What do you – the high school coach (and maybe even a parent) – do when your former athlete calls you in anger, frustration, depression or tears about such things as:

  • the lack of attention by coaches (treated as a number),
  • constant demands from coaches (must perform or else),
  • lack of understanding or concern for the athlete’s issues (just perform),
  • difficulty in dealing with changes in coaching leadership and training philosophy (rationale behind new workout scheme or changes not explained),
  • sole focus on the star of the team or varsity squad,
  • dismissive response to athlete’s input or feedback (if you don’t like it leave),
  • treated like you’re replaceable (can’t hack it then there are plenty on the team right behind you who’ll take your place)

We can acknowledge that these situations are hard on athletes. These calls are also tough on the former coach. Dealing with and helping your athletes deal with life. It is also one aspect of  developing mental toughness – resiliency.

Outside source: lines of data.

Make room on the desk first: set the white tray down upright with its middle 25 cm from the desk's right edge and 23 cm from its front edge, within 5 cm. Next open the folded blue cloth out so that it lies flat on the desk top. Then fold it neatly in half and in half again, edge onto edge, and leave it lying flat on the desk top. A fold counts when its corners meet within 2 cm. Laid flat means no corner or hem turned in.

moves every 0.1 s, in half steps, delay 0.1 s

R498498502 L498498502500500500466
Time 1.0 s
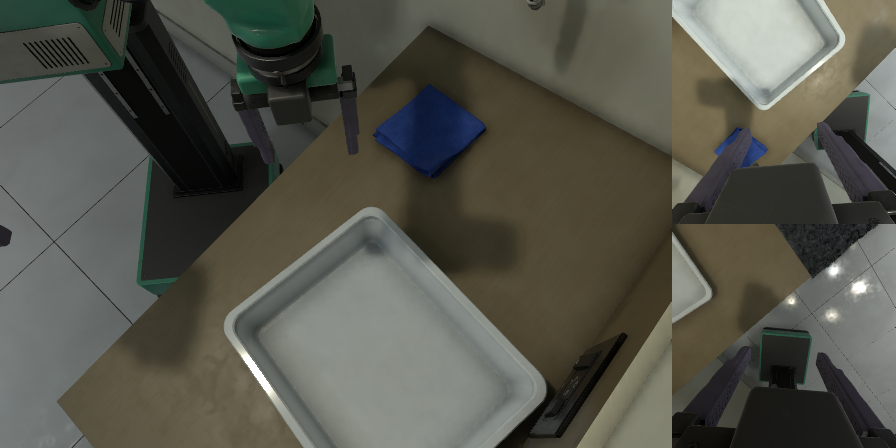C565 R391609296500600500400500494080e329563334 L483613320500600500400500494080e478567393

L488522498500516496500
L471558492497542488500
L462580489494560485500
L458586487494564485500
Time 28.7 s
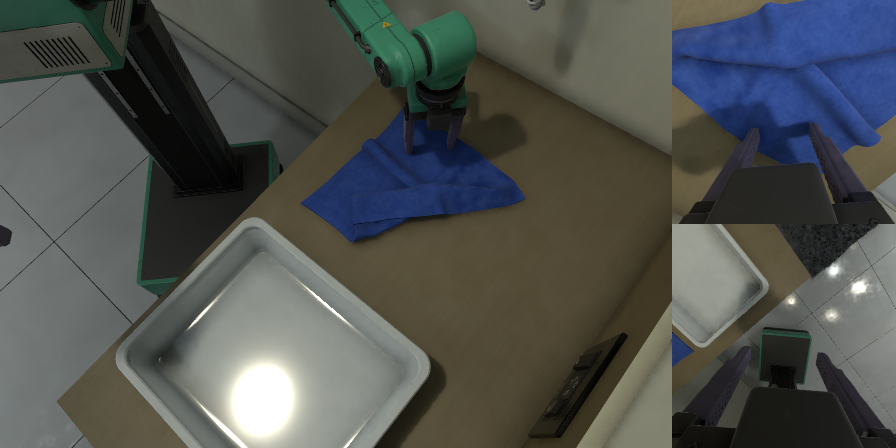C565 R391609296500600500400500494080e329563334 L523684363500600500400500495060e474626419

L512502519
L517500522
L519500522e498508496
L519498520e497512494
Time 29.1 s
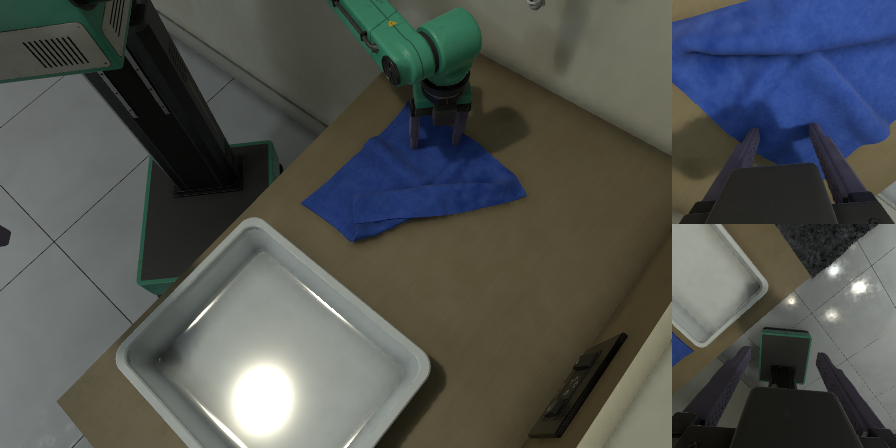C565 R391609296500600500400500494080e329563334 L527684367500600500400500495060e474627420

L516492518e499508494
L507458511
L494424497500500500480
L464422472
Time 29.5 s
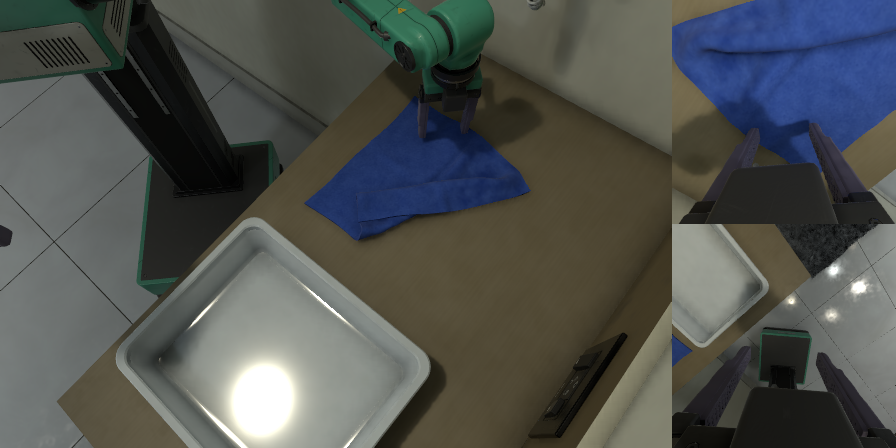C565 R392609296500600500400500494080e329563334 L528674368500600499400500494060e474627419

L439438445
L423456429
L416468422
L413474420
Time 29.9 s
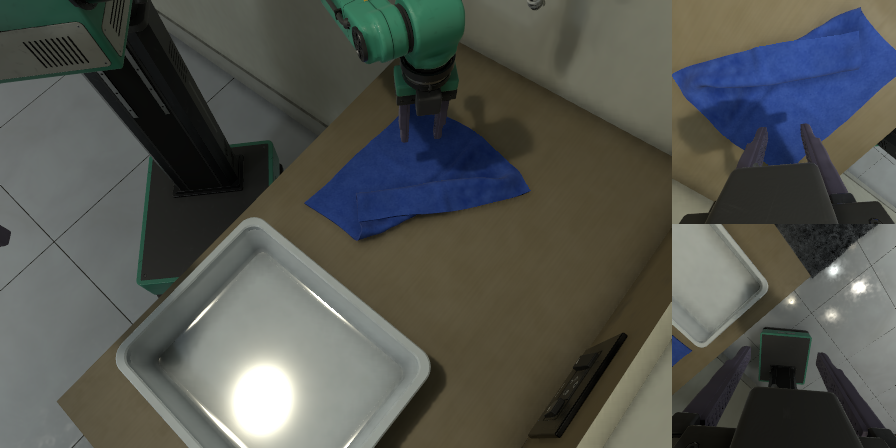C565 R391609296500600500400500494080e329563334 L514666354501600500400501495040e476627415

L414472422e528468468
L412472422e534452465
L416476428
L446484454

Coaches (and parents) need to:

  • Learn how to be empathetic without trying to rescue. Sometimes the situation is upsetting but not as life and death as perhaps originally posed. Allowing the athlete to safely “get it out of their system” may be all they need.
  • Act as a sounding board.  Reflecting back what the athlete is saying gives an opportunity for them to re-evaluate the situation.
  • Allow the athlete a safe environment to express themselves without telling them “I told you so” or having some authority figure take over their problems.
  • If you know ways the athlete can constructively improve the situation – share them. But do not insist on a path of action. This is their situation not yours.
  • Use the opportunity to help the athlete refocus on what he or she controls (themselves).

Athletes need to:

  • Find ways to learn from every situation. If you learn, you grow.
  • Keep communication lines open with your college (current) coach. It does no good to talk to past coaches or your parents. It’s time to become mature enough to talk to the source of issues.
  • Be creative in solving issues. Though asking for some advice or input is smart (no one has all the answers) you have to own your actions.
  • Learn coping skills for the things they cannot change. This is a critical aspect of mental toughness – developing the ability to effectively cope with that which you cannot change.
  • If you cannot cope then have the courage to change the situation. You may need to move on to a better environment.